Em Xangai, algumas pessoas temem que os estrangeiros sejam portadores do vírus. Às vezes, quando apanho um elevador, não querem entrar comigo. Tal nunca aconteceu em Wuhan. As pessoas cumprimentavam-me. Continuaram a abordar-me e a perguntar o que estava lá a fazer. Foi assim que conheci um grupo de dançarinos.
Verão
Gosto de me aproximar das pessoas. Gosto de ser aceito e de ganhar a confiança das pessoas. Quero que se sintam confortáveis e que levem o seu tempo para conversar. Como é que eu poderia ter uma ideia da vida de outras pessoas se não as deixasse entrar na minha?
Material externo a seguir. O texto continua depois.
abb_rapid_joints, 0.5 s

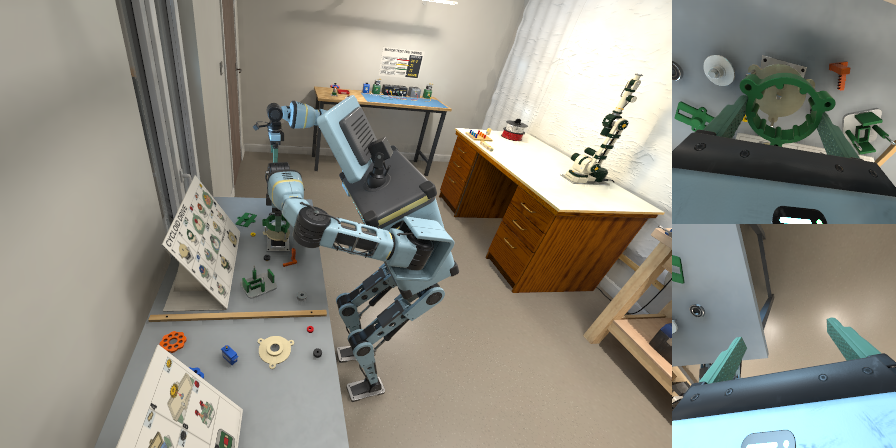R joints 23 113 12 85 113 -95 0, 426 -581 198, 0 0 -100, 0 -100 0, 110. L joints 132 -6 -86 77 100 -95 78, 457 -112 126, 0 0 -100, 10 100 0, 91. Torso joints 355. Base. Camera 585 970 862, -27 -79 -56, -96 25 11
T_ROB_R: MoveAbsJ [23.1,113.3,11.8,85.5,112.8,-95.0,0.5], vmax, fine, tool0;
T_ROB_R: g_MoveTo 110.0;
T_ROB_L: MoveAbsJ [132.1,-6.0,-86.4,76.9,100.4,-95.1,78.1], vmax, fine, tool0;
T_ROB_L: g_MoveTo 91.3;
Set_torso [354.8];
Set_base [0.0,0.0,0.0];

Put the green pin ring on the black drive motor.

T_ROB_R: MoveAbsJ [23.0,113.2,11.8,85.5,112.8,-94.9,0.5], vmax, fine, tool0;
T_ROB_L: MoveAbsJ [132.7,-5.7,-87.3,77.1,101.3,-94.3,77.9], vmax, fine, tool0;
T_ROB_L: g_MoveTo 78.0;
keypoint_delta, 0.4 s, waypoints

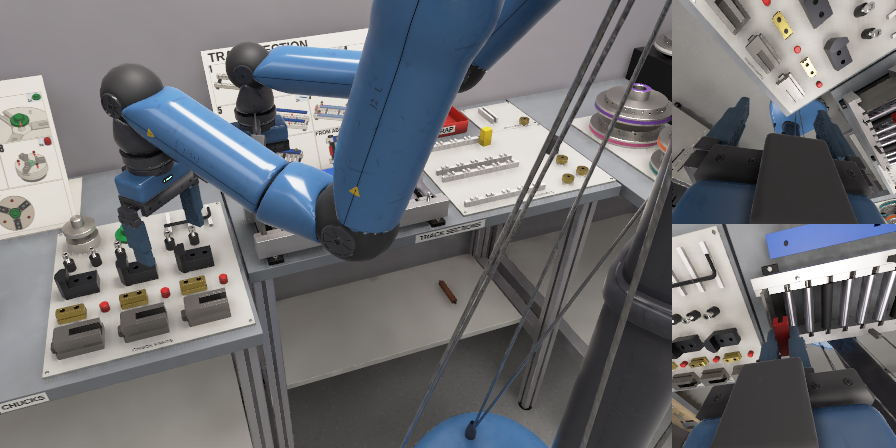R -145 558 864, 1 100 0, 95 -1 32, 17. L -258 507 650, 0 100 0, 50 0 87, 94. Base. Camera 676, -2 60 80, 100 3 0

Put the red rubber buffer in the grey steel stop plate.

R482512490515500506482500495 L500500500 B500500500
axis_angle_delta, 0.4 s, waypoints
Isso aprendi no Haiti, onde a vida é dura e as pessoas sobrevivem sem nada. Em Wuhan, não tentei esconder-me. Quero que as pessoas saibam o que estou a fazer e entendam por que estou ali. Não escondo a minha câmara, essa é a regra básica. Não gosto das fotografias tiradas em segredo e, se alguém me pede para apagar uma, apago.
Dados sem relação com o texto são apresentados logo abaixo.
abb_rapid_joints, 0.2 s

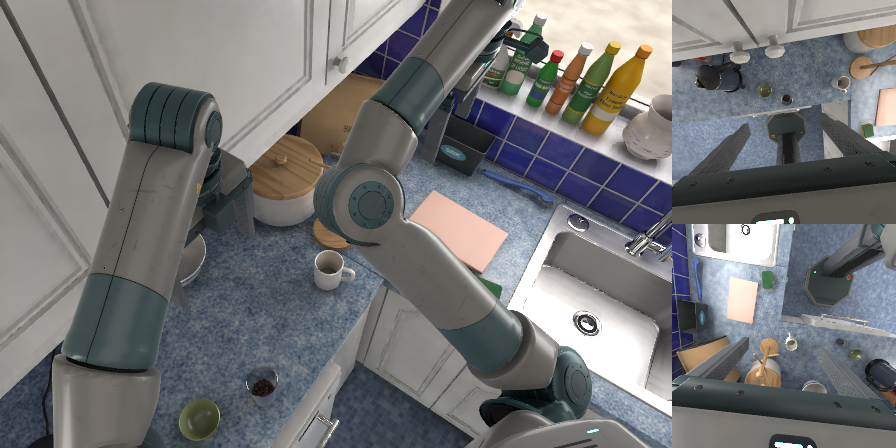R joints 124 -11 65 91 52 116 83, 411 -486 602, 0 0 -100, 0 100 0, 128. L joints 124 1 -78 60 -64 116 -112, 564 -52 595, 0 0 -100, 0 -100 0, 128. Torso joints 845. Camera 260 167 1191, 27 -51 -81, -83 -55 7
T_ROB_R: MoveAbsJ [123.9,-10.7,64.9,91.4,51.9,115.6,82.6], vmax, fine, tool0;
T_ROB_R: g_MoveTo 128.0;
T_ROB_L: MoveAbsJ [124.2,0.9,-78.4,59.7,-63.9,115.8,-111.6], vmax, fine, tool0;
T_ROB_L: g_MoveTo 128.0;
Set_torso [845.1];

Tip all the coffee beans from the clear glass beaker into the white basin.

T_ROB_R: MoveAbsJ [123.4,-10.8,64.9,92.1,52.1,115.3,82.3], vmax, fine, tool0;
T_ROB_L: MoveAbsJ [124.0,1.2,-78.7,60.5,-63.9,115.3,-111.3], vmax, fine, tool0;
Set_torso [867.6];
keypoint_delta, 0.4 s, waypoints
Depois de uma missão jornalística, fico sempre a pensar nas pessoas que conheci. O que será feito delas? Este ano, em Wuhan, pude voltar e ver algumas delas e verificar se estavam bem, principalmente as que vão nadar no rio. Fiquei feliz ao ver como a cidade recuperava o seu ritmo com o tempo.
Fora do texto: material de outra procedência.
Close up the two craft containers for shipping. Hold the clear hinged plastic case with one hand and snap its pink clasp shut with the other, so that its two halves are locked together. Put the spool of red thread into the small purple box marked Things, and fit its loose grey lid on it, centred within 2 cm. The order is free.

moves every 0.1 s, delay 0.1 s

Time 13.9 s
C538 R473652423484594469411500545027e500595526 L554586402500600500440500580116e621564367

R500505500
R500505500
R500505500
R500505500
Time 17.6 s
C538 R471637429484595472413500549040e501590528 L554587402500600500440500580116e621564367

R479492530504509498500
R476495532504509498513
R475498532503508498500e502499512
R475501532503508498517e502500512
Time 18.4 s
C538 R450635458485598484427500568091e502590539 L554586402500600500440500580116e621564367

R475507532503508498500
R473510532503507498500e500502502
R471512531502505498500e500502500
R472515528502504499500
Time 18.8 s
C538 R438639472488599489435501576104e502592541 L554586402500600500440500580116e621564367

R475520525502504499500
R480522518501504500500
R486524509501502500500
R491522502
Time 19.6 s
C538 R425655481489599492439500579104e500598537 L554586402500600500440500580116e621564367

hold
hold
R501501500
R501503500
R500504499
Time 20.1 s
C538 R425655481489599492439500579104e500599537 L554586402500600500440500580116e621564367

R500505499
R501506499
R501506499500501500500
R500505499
Fui, inclusive, a uma discoteca que estava lotada. Os chineses adoram divertir-se e Wuhan é uma cidade jovem, com muitos estudantes.
Outono
Durante a minha última visita a Wuhan, procurei qualquer sinal que restasse da pandemia. Não consegui encontrar nenhum. A cidade parecia ter voltado à normalidade, mesmo depois de 4.000 pessoas terem morrido lá por causa do vírus. O número representou a maior parte das mortes por coronavírus registadas na China.
No entanto, o luto silencioso ainda marcava presença por lá.
As ruas estavam cheias de gente, com engarrafamentos e os centros comerciais lotados. Talvez tenha ficado um pouco menos lotado do que no verão, devido à chuva e ao frio. Mas assim que o sol aparecia, as pessoas saíam para a rua.
A única coisa que parecia não ter regressado a Wuhan eram os estrangeiros. Durante uma semana, devo ter visto só mais dois. Havia muito mais antes do vírus.
Mesmo assim, o medo do vírus permanece.
No hotel, pediram-me o resultado negativo do teste de COVID-19 e o meu código QR de saúde. Cada cidade agora tem um código QR fornecido pelas autoridades de saúde para que as pessoas andem com o mesmo no telemóvel. Contém dados recolhidos através do telemóvel sobre onde a pessoa circulou e se esteve perto de alguém infetado.
As regras foram rígidas durante a crise do coronavírus. Em Xangai, retomaram recentemente algumas medidas, como o uso de máscaras. Em alguns lugares ainda medem a temperatura, de perto ou com uma câmara térmica: se der verde, pode entrar sem problema.